記事詳細

佐川氏、出世気にして忖度?「内閣人事局」の存在とおびえる官僚 (1/2ページ)

 学校法人「森友学園」への国有地売却をめぐる決裁文書を財務省が改竄(かいざん)した問題で、当時理財局長だった佐川宣寿前国税庁長官は、国会答弁に合わせて公文書の一部を削除させた行為への関与が疑われている。エリート官僚がリスクの高い所業に手を染めた背景について、首相官邸が省庁の幹部人事を握る「内閣人事局」の存在を指摘する声もあるが、自らの出世のために「忖度(そんたく)」していたのか。

 文書の改竄が行われた当時、佐川氏が務めていた理財局長から国税庁長官というコースは財務省人事の定番で、直近では佐川氏を含めて4代連続でこのパターンが続いていた。

 各省庁の事務次官や局長ら約600人の幹部人事については、2014年に内閣官房内に設置された「内閣人事局」が一元管理している。以前は官僚人事は実質的に省庁ごとに決められていたが、現在は幹部候補者名簿が作成され、首相や官房長官が関与して任用される形に改められた。

 これによって政策や改革が進みやすくなった半面、自身の出世を左右されることになる官僚がおびえ、政権の顔色をうかがうことを危惧する声も一部にある。

 国有地売却に絡む決裁文書から安倍晋三首相や昭恵夫人の名前などが消えるなどの改竄が行われたのは、佐川氏が国税庁長官に就任する5カ月前の昨年2月。

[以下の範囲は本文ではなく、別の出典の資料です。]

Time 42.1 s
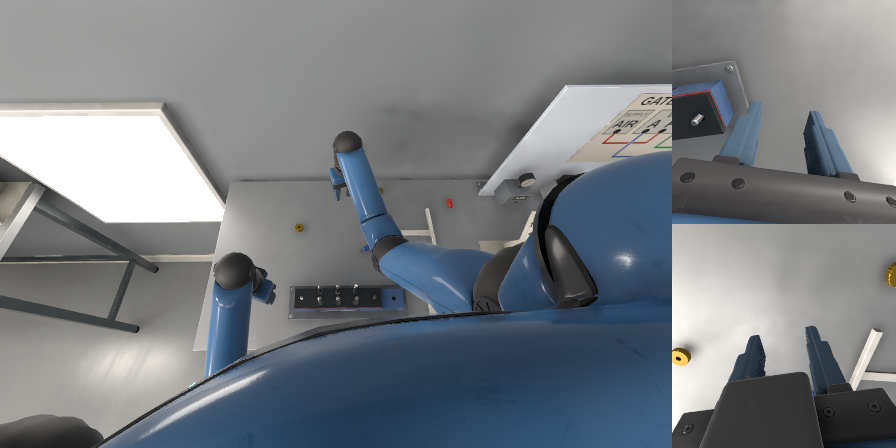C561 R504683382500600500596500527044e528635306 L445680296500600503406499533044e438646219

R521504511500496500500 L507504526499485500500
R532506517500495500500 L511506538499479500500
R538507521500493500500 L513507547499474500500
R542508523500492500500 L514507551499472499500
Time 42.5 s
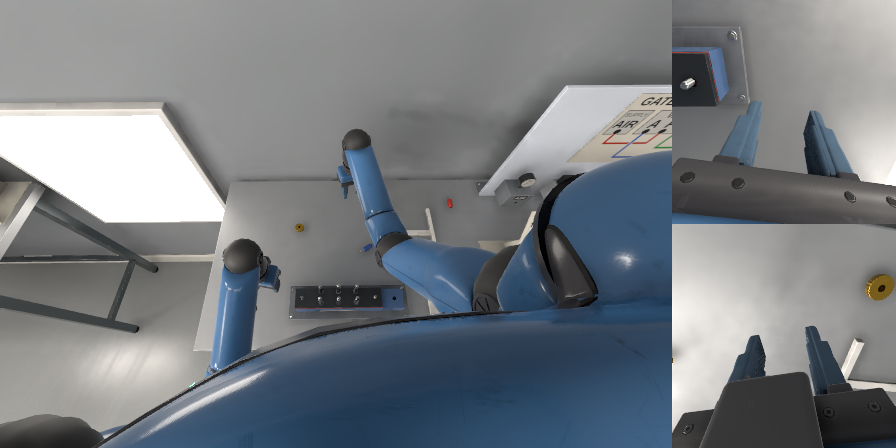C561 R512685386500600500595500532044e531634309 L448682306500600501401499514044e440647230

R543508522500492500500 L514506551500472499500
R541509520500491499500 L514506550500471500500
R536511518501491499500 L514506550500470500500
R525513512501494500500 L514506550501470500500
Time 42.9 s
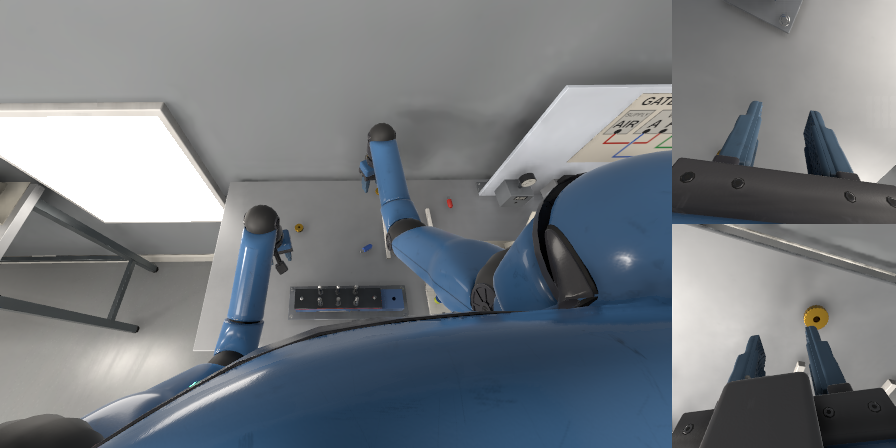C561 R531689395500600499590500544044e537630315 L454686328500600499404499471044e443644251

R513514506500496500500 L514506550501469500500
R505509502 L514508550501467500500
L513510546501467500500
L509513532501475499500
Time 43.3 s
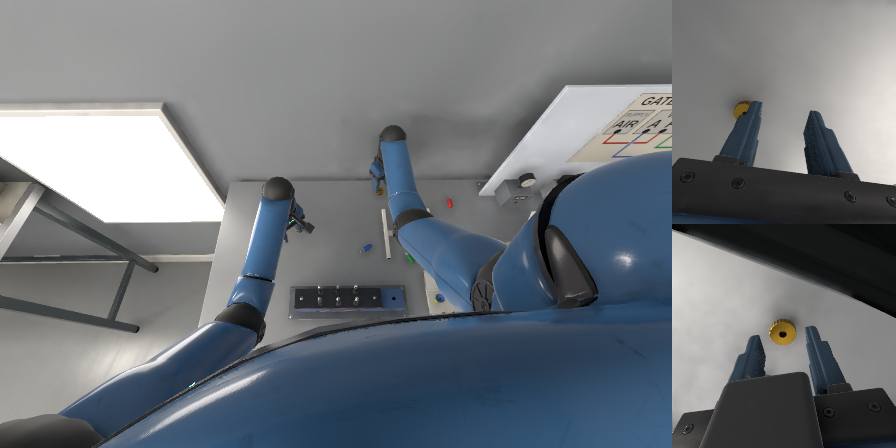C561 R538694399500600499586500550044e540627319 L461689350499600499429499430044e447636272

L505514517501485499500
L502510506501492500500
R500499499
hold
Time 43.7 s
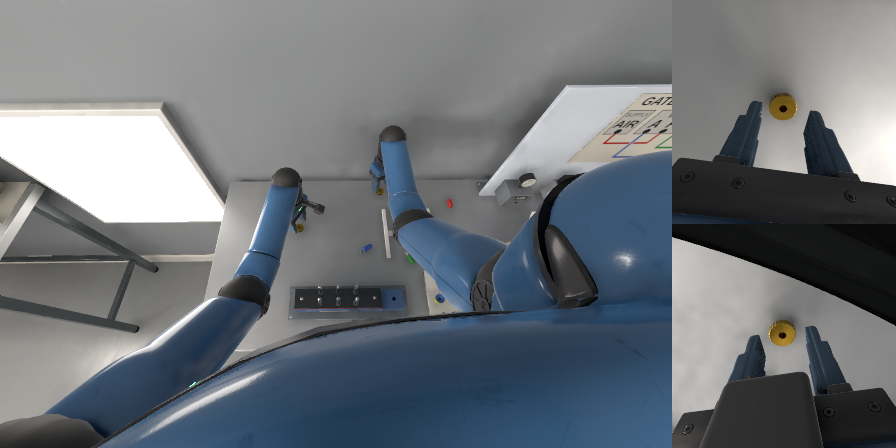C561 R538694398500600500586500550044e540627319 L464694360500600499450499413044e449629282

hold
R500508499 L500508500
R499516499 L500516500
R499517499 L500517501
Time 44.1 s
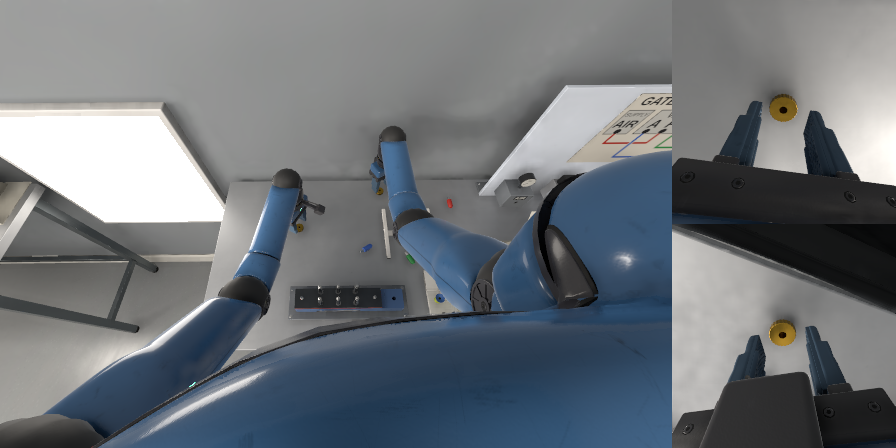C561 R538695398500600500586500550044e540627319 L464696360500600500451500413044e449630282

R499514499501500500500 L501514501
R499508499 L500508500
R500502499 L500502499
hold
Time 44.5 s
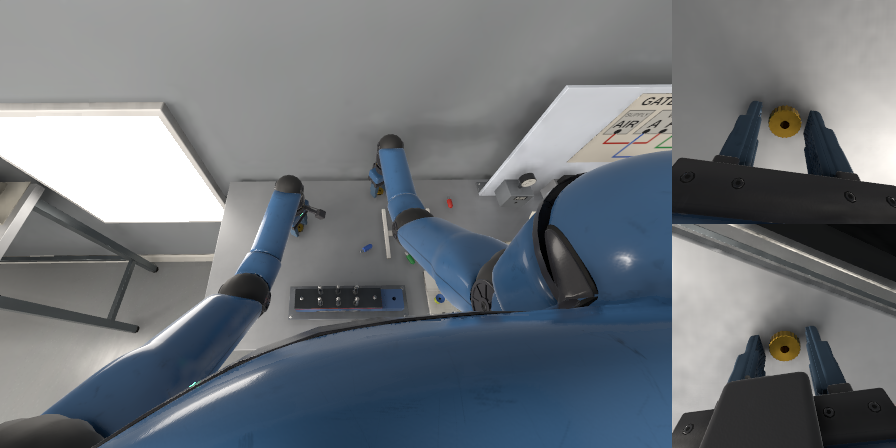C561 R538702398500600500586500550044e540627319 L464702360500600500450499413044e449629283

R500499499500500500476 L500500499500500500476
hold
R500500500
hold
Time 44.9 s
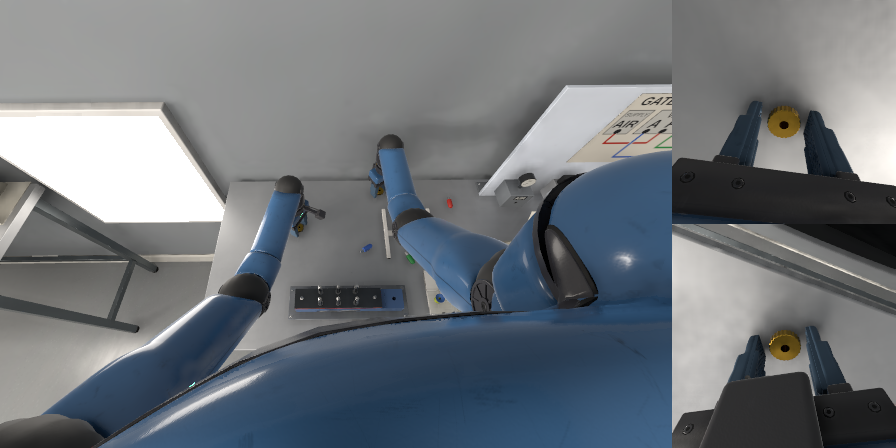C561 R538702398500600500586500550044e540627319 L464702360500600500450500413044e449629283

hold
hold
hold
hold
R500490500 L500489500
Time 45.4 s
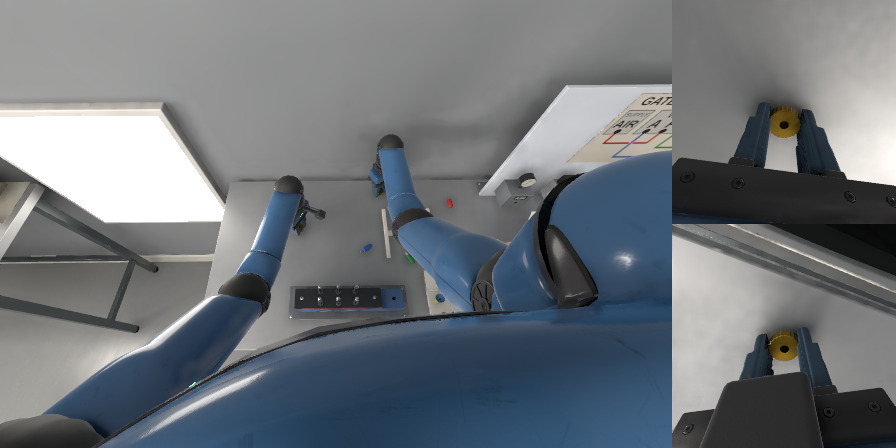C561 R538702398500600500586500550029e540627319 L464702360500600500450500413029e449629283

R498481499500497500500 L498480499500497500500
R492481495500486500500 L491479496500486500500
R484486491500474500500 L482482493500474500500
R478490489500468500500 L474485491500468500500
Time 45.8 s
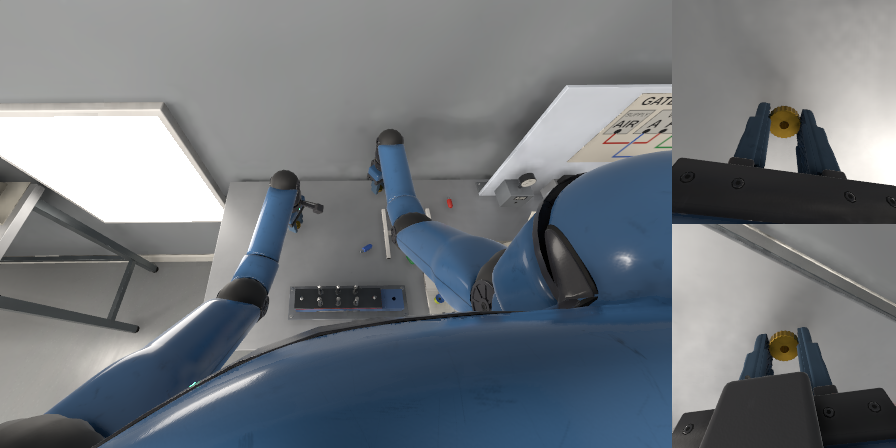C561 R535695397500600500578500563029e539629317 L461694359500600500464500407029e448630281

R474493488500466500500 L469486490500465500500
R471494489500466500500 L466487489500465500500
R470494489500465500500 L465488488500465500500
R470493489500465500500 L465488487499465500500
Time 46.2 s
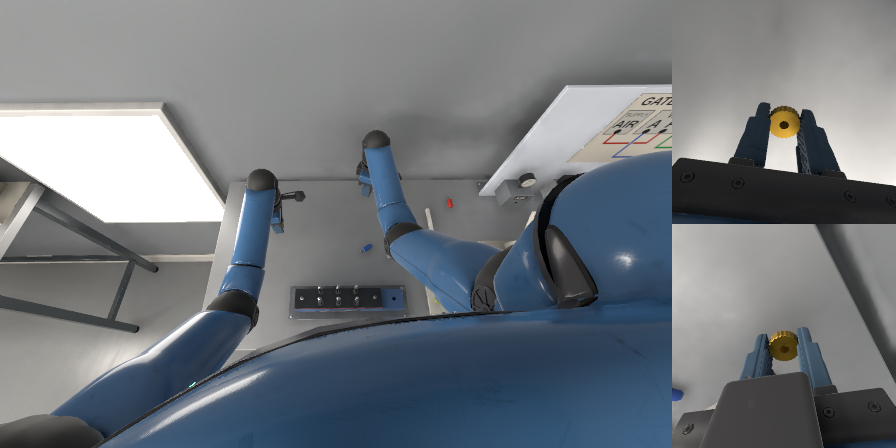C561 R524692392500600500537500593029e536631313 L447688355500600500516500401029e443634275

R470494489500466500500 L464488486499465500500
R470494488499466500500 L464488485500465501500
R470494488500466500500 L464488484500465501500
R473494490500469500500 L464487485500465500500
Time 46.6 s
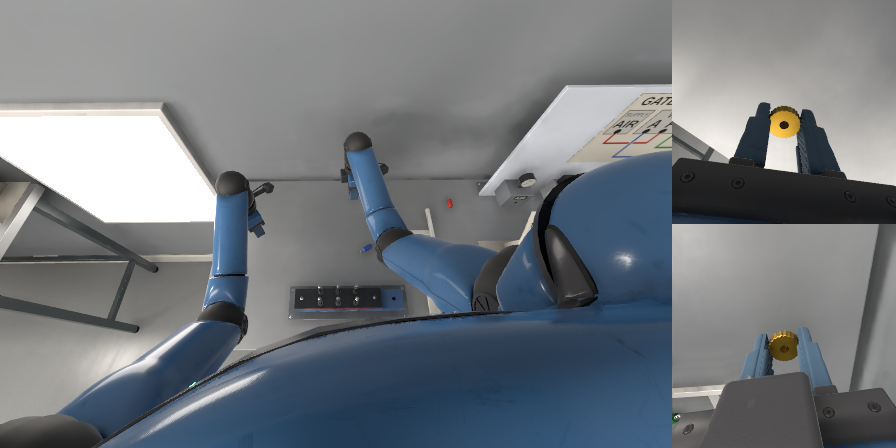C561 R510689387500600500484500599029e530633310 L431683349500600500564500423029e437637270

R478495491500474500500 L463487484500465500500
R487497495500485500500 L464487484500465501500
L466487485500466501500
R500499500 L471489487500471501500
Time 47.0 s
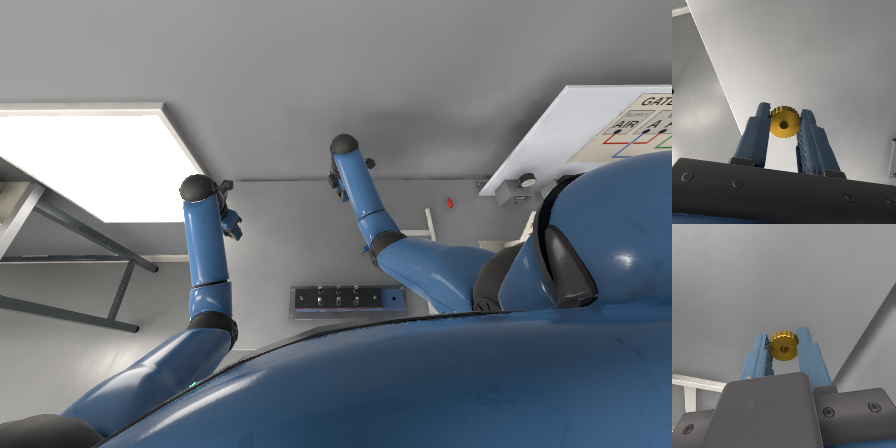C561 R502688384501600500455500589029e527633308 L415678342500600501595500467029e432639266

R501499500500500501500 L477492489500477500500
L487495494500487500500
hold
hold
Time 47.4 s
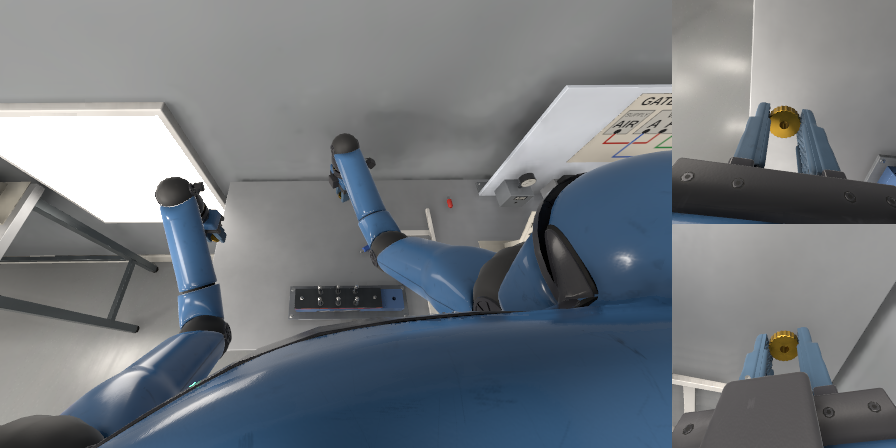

国税庁長官はおおむね1年で交代するため、次のポストがちらつき始める時期ともいえる。

 佐川氏は出世のために政権におもねり、改竄を指示したのか。元通産官僚で評論家の八幡和郎氏は「上を守らないと自分の出世に響くとなれば、(まずいものを)隠しておきたいと思うのはどの世界にもあることだろう」との見方を示す。